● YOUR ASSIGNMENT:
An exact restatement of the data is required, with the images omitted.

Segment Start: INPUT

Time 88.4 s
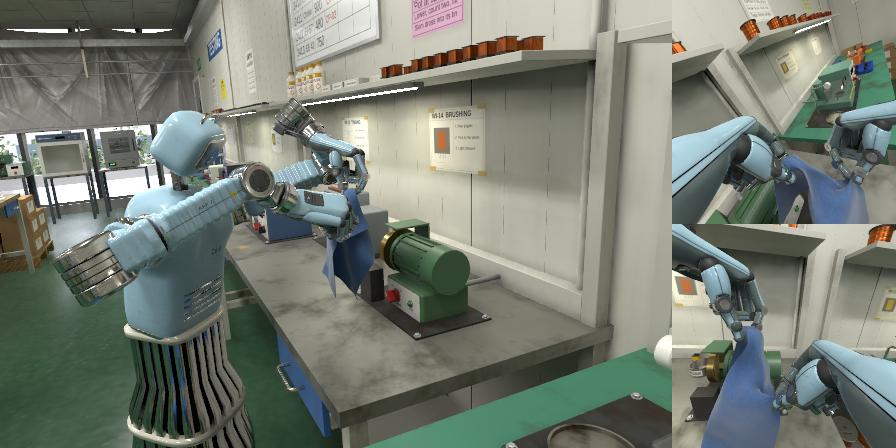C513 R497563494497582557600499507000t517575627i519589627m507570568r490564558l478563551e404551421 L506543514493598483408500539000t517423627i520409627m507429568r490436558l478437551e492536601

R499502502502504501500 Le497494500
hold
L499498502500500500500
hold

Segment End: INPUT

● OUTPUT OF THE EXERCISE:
Time 88.4 s
C513 R497563494497582557600499507000t517575627i519589627m507570568r490564558l478563551e404551421 L506543514493598483408500539000t517423627i520409627m507429568r490436558l478437551e492536601

R499502502502504501500 Le497494500
hold
L499498502500500500500
hold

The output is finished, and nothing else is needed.